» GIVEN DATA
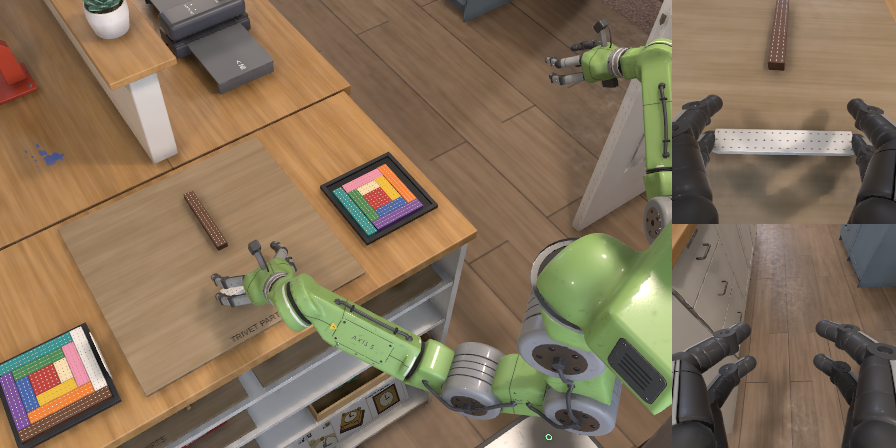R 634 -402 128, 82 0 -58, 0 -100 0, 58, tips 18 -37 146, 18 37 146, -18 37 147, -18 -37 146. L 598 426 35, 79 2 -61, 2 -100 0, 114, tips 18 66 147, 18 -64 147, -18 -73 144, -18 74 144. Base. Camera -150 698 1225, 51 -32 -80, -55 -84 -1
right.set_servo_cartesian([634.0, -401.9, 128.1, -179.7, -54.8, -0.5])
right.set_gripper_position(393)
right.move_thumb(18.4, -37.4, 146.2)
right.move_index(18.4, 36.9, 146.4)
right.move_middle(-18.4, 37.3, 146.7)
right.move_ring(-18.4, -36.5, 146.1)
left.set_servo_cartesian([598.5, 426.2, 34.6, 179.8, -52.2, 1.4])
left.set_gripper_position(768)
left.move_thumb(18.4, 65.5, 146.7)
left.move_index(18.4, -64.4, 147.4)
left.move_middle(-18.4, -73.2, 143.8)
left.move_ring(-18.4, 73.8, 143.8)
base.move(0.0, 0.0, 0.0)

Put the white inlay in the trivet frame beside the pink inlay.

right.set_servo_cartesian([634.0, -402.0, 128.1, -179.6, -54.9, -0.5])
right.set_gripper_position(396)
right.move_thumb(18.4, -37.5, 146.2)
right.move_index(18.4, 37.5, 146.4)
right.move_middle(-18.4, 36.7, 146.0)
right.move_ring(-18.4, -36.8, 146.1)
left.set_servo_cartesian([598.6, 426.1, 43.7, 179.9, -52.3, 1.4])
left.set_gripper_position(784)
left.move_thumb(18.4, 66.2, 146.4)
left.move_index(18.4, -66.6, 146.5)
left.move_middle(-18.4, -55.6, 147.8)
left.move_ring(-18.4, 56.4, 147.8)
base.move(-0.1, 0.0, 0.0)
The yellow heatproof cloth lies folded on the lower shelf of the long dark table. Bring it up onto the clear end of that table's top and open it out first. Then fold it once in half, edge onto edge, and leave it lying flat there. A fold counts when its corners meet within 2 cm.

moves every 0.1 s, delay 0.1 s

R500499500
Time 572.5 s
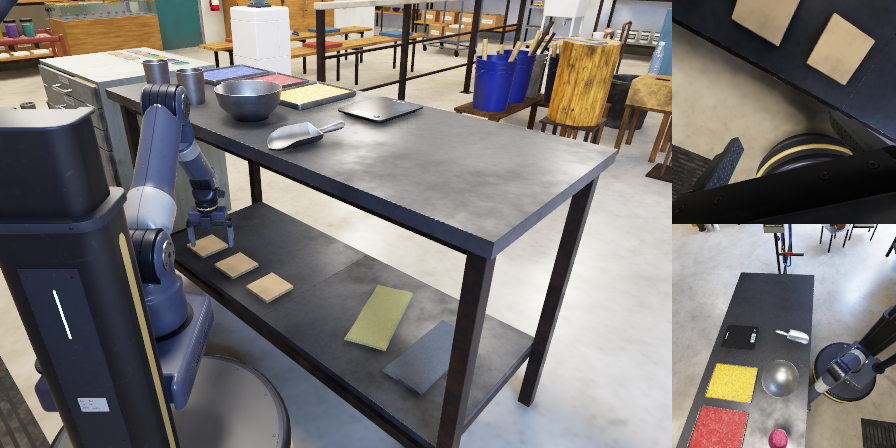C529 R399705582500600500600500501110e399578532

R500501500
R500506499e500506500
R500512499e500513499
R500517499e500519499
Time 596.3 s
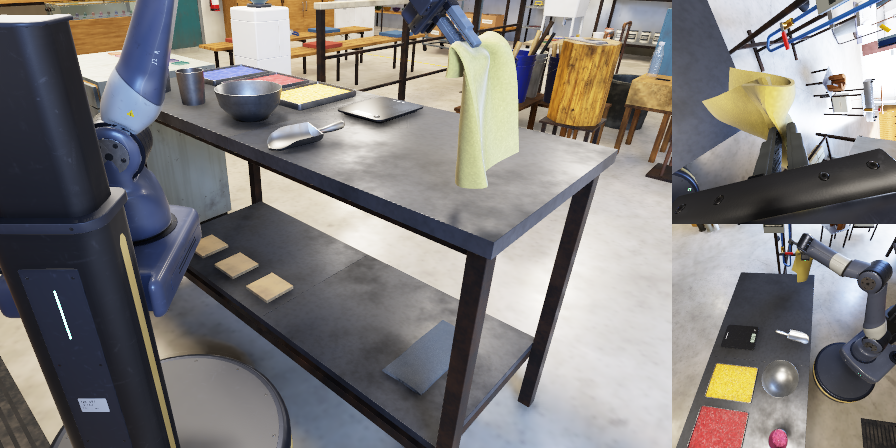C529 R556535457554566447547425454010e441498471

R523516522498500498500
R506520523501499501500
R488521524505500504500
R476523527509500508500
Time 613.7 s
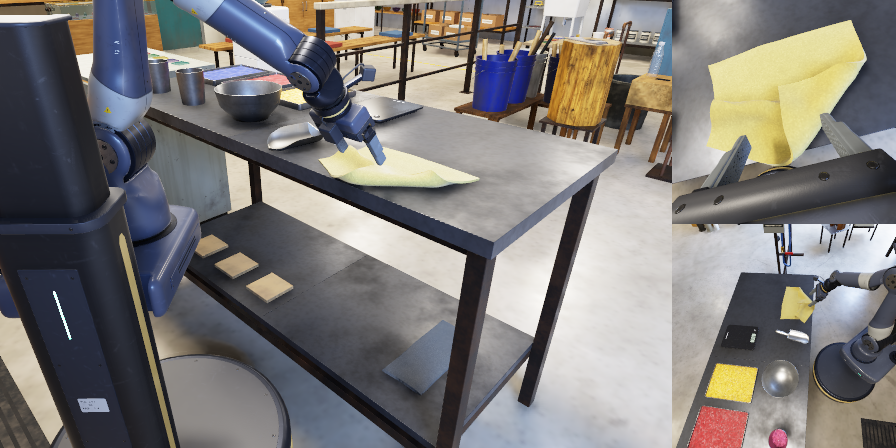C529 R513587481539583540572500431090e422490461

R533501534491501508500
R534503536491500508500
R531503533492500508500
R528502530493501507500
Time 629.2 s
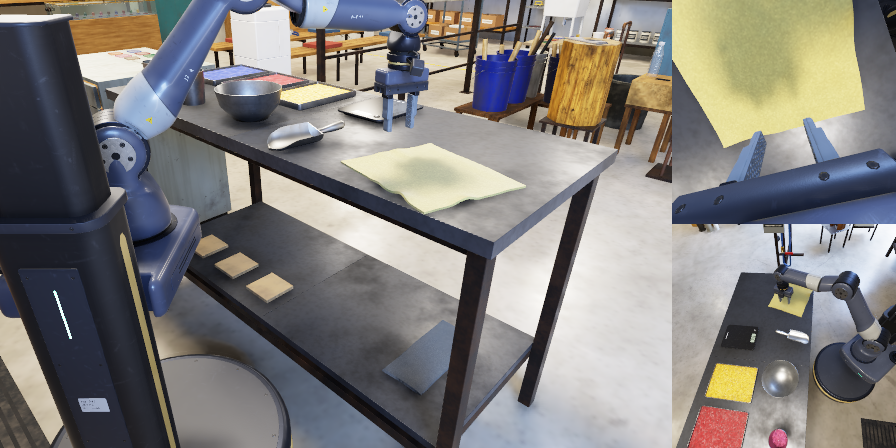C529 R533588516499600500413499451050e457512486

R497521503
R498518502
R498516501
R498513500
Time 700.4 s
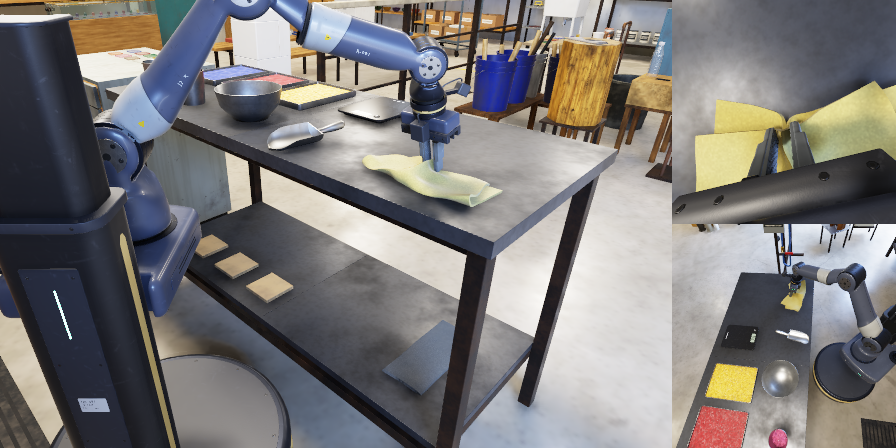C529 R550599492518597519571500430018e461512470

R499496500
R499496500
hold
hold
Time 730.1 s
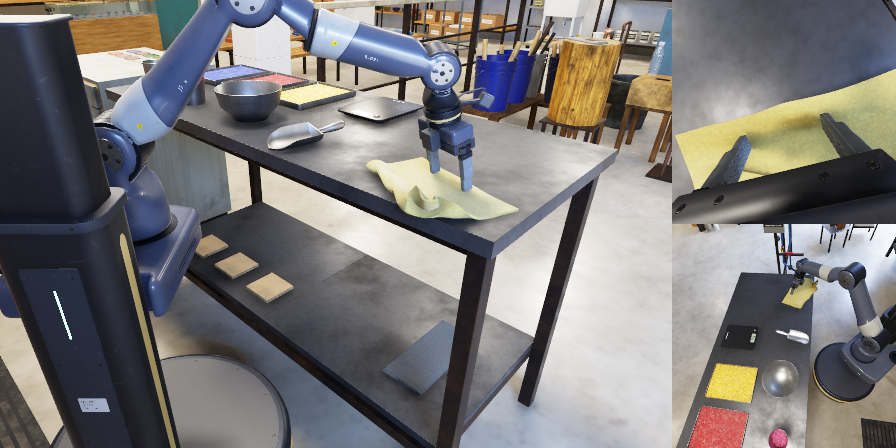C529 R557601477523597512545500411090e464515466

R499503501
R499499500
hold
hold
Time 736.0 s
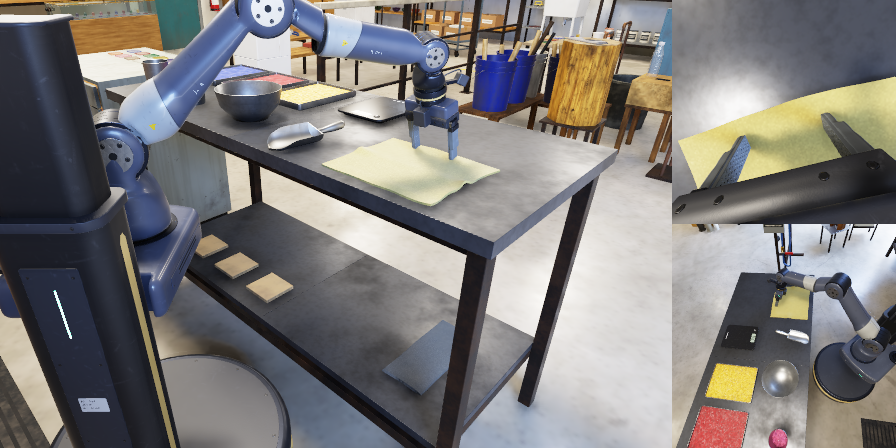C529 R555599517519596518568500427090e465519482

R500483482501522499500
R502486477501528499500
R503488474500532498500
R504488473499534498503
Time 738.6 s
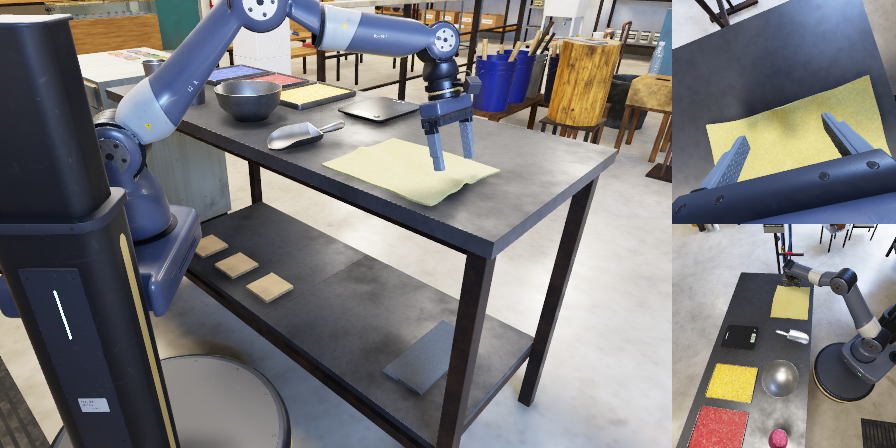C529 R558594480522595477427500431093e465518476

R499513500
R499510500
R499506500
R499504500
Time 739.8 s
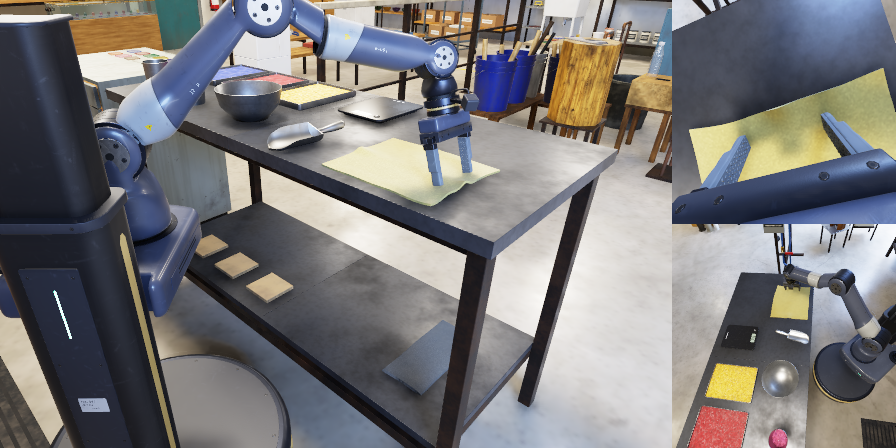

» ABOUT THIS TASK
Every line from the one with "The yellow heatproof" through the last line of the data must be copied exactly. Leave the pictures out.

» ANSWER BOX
The yellow heatproof cloth lies folded on the lower shelf of the long dark table. Bring it up onto the clear end of that table's top and open it out first. Then fold it once in half, edge onto edge, and leave it lying flat there. A fold counts when its corners meet within 2 cm.

moves every 0.1 s, delay 0.1 s

R500499500
Time 572.5 s
C529 R399705582500600500600500501110e399578532

R500501500
R500506499e500506500
R500512499e500513499
R500517499e500519499
Time 596.3 s
C529 R556535457554566447547425454010e441498471

R523516522498500498500
R506520523501499501500
R488521524505500504500
R476523527509500508500
Time 613.7 s
C529 R513587481539583540572500431090e422490461

R533501534491501508500
R534503536491500508500
R531503533492500508500
R528502530493501507500
Time 629.2 s
C529 R533588516499600500413499451050e457512486

R497521503
R498518502
R498516501
R498513500
Time 700.4 s
C529 R550599492518597519571500430018e461512470

R499496500
R499496500
hold
hold
Time 730.1 s
C529 R557601477523597512545500411090e464515466

R499503501
R499499500
hold
hold
Time 736.0 s
C529 R555599517519596518568500427090e465519482

R500483482501522499500
R502486477501528499500
R503488474500532498500
R504488473499534498503
Time 738.6 s
C529 R558594480522595477427500431093e465518476

R499513500
R499510500
R499506500
R499504500
Time 739.8 s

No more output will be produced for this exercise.